The Network Authority handles online control-plane work:

  • invite-token-backed enrollment

  • join certificate issuance

  • heartbeat and renewal validation

  • signed CRL publication

  • signed policy publication

  • operator-authenticated administrative actions

Internally, the Network Authority is split by domain: server.py owns the application factory and shared service orchestration, auth.py owns operator and node request verification, rate_limit.py owns in-process throttling, and routes/ contains Flask blueprints for enrollment, admin, public, CRL, and health endpoints.

Mesh Node

A node owns an Ed25519 keypair and a short-lived join certificate. In persistent mode, it starts a peer runtime that can accept inbound Noise handshakes, connect to bootstrap anchors, dispatch control messages, and route data messages.
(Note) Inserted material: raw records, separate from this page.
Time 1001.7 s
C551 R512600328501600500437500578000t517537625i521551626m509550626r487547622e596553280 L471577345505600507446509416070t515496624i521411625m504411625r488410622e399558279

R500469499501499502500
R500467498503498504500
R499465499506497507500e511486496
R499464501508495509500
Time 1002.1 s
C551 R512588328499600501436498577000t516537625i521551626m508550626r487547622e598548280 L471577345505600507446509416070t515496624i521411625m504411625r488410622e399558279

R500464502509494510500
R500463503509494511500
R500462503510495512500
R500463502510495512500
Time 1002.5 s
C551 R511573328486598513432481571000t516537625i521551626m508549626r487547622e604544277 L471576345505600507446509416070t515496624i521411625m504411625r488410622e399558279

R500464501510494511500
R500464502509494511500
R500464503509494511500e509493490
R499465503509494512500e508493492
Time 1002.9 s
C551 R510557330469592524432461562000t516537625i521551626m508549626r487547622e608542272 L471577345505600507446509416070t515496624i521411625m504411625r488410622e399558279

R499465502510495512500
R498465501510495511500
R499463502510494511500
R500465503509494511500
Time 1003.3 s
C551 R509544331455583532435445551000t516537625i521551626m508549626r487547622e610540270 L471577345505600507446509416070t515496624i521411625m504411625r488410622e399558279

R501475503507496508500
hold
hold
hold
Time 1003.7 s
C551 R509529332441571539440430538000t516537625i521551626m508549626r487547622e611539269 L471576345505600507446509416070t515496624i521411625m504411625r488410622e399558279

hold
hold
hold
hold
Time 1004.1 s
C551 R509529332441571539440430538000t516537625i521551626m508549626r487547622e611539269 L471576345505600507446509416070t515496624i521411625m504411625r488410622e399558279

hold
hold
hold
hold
The node package keeps these concerns separated: node.py is the Network Authority client, runtime.py is the peer-to-peer lifecycle and wiring orchestrator, peer_identity.py validates peer certificates and signed peer announcements, dispatcher.py routes inbound mesh messages to subsystems, persistent_runner.py owns the legacy synchronous heartbeat loop, control_handler.py validates and dispatches control messages, and control_commands.py contains the built-in control command implementations.

Runtime Flow

  1. An operator creates an invite token through the Network Authority.

  2. A node submits its public key and invite token to /join.

  3. The Network Authority validates the invite and issues a signed join certificate.

  4. The node starts its persistent runtime.

  5. Peers exchange certificates inside a Noise XX handshake.

  6. Each side verifies certificate signature, expiry, network name, revocation state, and key binding.

  7. Authenticated peers are added to peer management and routing state.

Storage

The Network Authority uses SQLite for durable operational state:

  • invite tokens

  • issued certificates

  • nonce replay protection

  • CRL versions

  • policy versions

  • audit-event mirror

SQLite is suitable for the current single-authority deployment model. Larger deployments should define backup, migration, and replication procedures before production use.